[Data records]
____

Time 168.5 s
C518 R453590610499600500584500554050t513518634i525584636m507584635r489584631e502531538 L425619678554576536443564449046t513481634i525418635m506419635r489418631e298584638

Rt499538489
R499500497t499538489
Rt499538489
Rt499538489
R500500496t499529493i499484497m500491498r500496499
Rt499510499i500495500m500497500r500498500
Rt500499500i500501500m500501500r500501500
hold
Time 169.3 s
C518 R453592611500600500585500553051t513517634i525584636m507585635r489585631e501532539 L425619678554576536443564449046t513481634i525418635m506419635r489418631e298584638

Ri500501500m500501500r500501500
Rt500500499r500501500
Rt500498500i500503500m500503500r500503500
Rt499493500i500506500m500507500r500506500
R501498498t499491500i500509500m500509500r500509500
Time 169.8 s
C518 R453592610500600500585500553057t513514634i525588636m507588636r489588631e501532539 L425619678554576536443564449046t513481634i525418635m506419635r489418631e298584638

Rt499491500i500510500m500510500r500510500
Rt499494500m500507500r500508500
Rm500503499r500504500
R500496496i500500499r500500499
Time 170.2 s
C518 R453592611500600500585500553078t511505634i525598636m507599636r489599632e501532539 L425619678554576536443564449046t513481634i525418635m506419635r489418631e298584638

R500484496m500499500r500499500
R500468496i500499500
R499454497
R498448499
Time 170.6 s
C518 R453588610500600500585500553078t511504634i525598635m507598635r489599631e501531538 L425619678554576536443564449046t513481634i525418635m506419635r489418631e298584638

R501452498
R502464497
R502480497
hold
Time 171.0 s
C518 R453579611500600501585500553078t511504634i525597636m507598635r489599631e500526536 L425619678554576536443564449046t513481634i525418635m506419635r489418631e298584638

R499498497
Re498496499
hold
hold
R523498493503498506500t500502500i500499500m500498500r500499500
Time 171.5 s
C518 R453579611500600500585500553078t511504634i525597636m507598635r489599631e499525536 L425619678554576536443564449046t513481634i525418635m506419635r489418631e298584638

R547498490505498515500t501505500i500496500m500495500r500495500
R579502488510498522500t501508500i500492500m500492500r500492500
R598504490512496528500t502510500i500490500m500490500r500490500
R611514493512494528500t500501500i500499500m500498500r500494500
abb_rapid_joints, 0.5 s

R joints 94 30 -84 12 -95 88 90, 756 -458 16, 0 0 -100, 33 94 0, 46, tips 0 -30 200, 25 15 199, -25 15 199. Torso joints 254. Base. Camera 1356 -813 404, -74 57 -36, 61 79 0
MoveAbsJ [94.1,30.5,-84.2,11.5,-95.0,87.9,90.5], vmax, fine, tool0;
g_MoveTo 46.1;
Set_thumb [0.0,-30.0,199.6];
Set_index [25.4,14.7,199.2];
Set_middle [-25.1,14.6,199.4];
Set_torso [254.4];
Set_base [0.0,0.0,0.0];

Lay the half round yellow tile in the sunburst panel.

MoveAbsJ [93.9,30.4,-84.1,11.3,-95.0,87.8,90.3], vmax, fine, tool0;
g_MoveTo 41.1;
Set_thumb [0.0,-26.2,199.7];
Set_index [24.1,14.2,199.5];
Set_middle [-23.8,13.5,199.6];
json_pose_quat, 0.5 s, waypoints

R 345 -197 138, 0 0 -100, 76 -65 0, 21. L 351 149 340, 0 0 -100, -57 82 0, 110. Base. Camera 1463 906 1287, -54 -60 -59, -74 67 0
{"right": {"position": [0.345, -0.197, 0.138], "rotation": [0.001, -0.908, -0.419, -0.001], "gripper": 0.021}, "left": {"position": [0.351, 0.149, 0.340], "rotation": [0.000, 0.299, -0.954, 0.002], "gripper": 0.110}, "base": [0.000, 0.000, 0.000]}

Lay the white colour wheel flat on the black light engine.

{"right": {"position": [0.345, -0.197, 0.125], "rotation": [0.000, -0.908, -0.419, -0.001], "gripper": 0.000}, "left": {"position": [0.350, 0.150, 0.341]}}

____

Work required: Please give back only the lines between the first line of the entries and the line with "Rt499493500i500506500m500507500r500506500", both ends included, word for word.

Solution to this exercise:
Time 168.5 s
C518 R453590610499600500584500554050t513518634i525584636m507584635r489584631e502531538 L425619678554576536443564449046t513481634i525418635m506419635r489418631e298584638

Rt499538489
R499500497t499538489
Rt499538489
Rt499538489
R500500496t499529493i499484497m500491498r500496499
Rt499510499i500495500m500497500r500498500
Rt500499500i500501500m500501500r500501500
hold
Time 169.3 s
C518 R453592611500600500585500553051t513517634i525584636m507585635r489585631e501532539 L425619678554576536443564449046t513481634i525418635m506419635r489418631e298584638

Ri500501500m500501500r500501500
Rt500500499r500501500
Rt500498500i500503500m500503500r500503500
Rt499493500i500506500m500507500r500506500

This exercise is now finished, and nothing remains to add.